"NAACP Head Resigns After 19 Months"

"When selected in 2005, former Verizon executive Gordon was a surprise choice, coming out of the business community rather than the civil rights and political worlds that previously had produced NAACP leaders.....Gordon's singular 'achievement' -- if it can be called that -- in his tenure was managing to convince President Bush to address the NAACP's annual meeting in 2006 after the White House boycotted -- rightly, in my opinion -- the conference during the previous five years of Bush's term. Perhaps Gordon was too thin-skinned to run a non-corporate entity. The comment above that he was ready to quit six weeks into his tenure might suggest that. But given the leadership problems that the NAACP has had since Benjamin Hooks ended a 15-year run, it seems that the onus has to be on the organization.
Pardon the bluntness, but the NAACP ain't going to change while Julian Bond still runs the board. He is too dogmatic, too ideologically-fixed, in a 1960s political mindset to allow growth for the group in the 21st century.
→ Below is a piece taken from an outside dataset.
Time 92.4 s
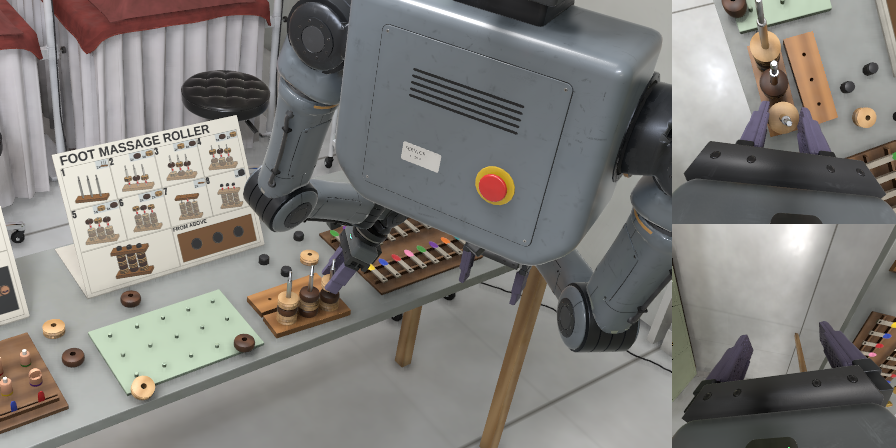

It was Bond that created much of the conflict between the group and the Bush White House, personalizing policy differences with the Republican Party, not once, but repeatedly. This tended to put the NAACP president -- whether Gordon or his predecessor Kweisi Mfume -- in the position of trying to smooth things over. And don't think that Bond doesn't have considerable sway over the other board members.
Thus, it's not surprising that the organization president and the board would be out of step. Now, with Gordon's early departure, the NAACP still -- as Earl Graves, Jr. said -- needs to figure out how to make itself relevant to a younger generation. Bond certainly isn't helping any."